Nature’s good fortune made it all the way down to the San Bernardino Mountains, which had only 3 feet of snowfall for all of last year. Already, several ski areas are reporting at least that amount on many runs.

Mid-December storms blanketed the Bear Mountain and Snow Summit ski resorts in Big Bear, reducing their traditional reliance on snow-making equipment to open for the holidays.

“In Southern California, you can’t ask for anything better than being 100% open by Christmas,” said Brad Farmer, spokesman for Bear Mountain Resorts, which owns the two ski areas.

“The more of the mountains we can open, the more lift tickets we can sell.”

The snow coverage also gave Southern California resorts a free -- and dramatic -- source of advertising in the form of spectacular city views of snowcapped peaks, said Julie Praytor, 18, a resort host and Wrightwood resident. If city dwellers “look up and see snow on the mountains, they’ll want to come up here,” she said. “That helps a lot.”

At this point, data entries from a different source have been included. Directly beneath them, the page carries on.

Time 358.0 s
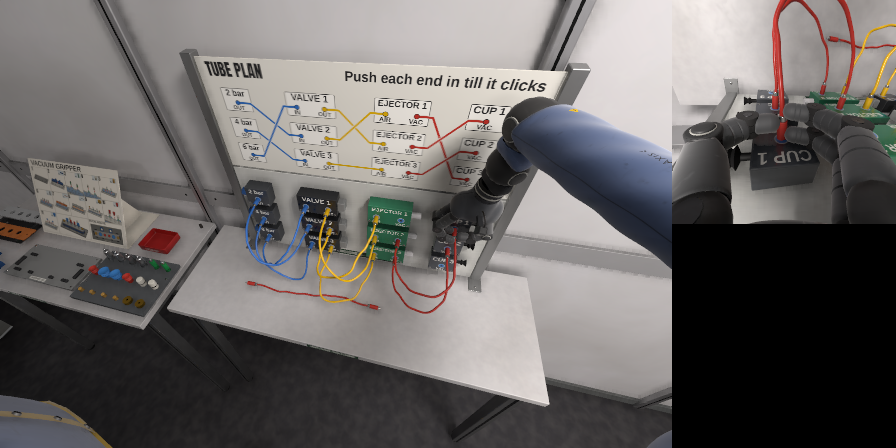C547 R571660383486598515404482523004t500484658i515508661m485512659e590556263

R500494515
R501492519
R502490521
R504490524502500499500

Already, locals like Praytor have noticed the spike in business, which she measured in terms most Southern Californians can relate to: traffic. Although she lives only seven miles from the resort, it takes her an hour to get home.

Advertisement

It is a problem local merchants are glad to have.

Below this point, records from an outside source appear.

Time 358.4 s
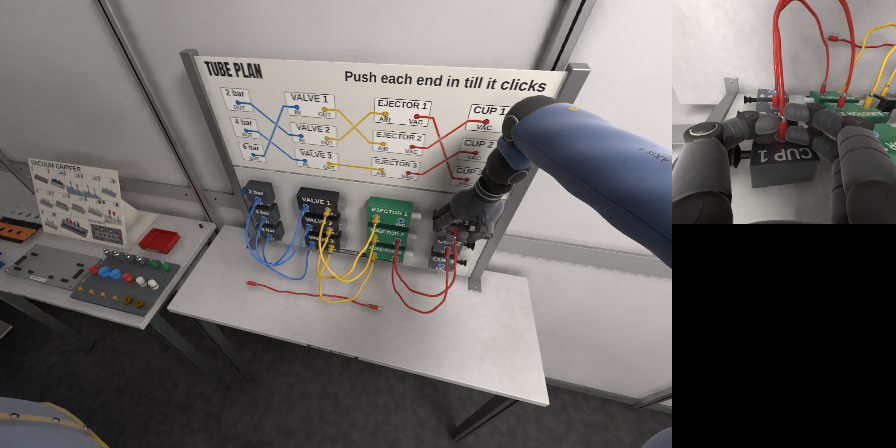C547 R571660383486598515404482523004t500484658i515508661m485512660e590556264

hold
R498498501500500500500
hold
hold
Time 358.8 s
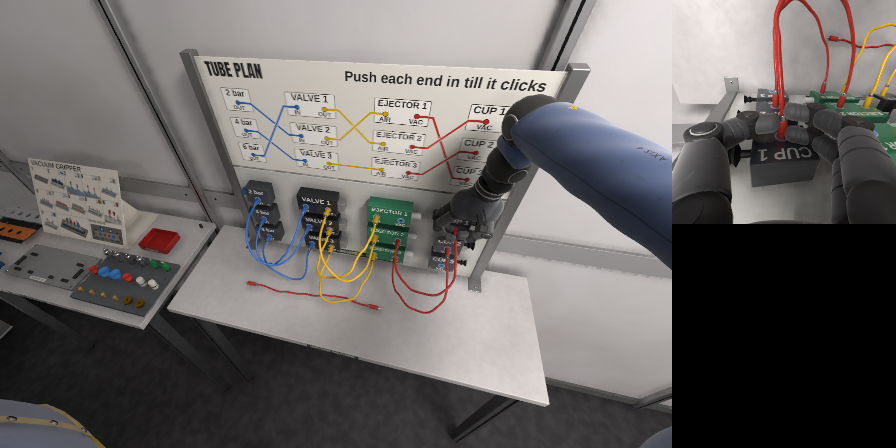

“We could not have done any better,” said Tom Johnson, general manager of the 150-room Northwoods Resort & Conference Center about a mile from Snow Summit in Big Bear. “We are probably running 15% ahead of last year for the season.

“The whole town has seen it,” Johnson said. “The whole village is packed. People are shopping. Hopefully it will stay that way.”

Of course, he and the industry executives are ever mindful of how fickle a friend the weather can be. It won’t be until February or March -- “the real winter” -- that California snowbirds and ski operators really will find out how snow-filled their new year will be.

Austin Pitts and his family don’t plan to wait.

Austin and his 14-year-old sister, Casondra, joined their dad, Jon, a 43-year-old contractor on the trek from southern Orange County to Mountain High 18 times last year.

Although that’s far more trips to the mountains than typical Southern California skiers make annually, it was a disappointment for the avid Pitts family. They hit the slopes 28 times in the 2000-01 season, when the snow was more plentiful.

“When we see a storm coming in, we’ll typically try to make plans coming up here because it’s so convenient, so close,” said Laury Pitts, Austin’s mother. “We’re planning to take some days off during the week when it’s slow. Just don’t tell their teachers.”